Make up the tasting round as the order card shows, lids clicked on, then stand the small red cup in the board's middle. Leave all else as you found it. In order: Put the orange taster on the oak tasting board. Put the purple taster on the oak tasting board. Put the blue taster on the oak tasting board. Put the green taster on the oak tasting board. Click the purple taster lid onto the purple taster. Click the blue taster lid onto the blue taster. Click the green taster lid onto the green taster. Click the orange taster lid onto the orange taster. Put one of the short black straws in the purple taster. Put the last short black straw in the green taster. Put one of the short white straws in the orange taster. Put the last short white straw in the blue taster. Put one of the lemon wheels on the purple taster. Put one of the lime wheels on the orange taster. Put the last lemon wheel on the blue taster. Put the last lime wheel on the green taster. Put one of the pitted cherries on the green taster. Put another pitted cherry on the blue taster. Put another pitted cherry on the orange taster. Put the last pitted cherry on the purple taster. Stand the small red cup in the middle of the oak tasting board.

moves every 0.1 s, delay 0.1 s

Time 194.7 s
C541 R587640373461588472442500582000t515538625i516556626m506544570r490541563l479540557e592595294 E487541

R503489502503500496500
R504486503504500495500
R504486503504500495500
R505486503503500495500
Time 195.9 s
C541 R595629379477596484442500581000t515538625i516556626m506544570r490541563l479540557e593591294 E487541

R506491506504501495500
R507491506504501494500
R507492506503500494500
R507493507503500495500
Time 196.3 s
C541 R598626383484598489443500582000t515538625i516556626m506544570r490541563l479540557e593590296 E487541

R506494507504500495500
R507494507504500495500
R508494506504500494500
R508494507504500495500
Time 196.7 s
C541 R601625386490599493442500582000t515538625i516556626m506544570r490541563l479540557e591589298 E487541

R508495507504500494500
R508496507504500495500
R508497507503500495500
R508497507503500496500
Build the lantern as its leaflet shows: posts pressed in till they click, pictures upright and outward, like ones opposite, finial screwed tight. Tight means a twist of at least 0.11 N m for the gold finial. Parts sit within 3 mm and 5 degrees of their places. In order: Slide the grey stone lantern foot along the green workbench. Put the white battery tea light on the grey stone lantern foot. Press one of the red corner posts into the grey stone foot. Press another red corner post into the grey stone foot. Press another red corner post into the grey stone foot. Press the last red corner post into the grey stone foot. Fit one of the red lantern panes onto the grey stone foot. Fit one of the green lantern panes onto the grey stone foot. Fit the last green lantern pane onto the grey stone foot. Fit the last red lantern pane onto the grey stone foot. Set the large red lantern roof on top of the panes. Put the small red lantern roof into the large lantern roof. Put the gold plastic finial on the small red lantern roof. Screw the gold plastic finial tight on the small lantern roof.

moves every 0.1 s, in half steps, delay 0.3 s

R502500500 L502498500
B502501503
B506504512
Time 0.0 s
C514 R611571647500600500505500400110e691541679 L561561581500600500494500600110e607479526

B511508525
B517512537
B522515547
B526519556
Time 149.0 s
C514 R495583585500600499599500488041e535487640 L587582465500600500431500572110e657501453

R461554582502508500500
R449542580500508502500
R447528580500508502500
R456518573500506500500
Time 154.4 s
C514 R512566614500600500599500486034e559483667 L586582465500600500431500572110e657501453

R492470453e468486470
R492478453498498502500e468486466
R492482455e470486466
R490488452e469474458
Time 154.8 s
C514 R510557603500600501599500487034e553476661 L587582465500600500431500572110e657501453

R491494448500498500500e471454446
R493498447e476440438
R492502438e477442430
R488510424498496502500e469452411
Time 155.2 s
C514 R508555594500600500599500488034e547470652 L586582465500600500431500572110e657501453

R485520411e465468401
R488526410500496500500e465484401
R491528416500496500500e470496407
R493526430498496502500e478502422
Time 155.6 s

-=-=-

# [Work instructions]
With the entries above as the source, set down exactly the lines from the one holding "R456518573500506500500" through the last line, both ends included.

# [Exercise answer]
R456518573500506500500
Time 154.4 s
C514 R512566614500600500599500486034e559483667 L586582465500600500431500572110e657501453

R492470453e468486470
R492478453498498502500e468486466
R492482455e470486466
R490488452e469474458
Time 154.8 s
C514 R510557603500600501599500487034e553476661 L587582465500600500431500572110e657501453

R491494448500498500500e471454446
R493498447e476440438
R492502438e477442430
R488510424498496502500e469452411
Time 155.2 s
C514 R508555594500600500599500488034e547470652 L586582465500600500431500572110e657501453

R485520411e465468401
R488526410500496500500e465484401
R491528416500496500500e470496407
R493526430498496502500e478502422
Time 155.6 s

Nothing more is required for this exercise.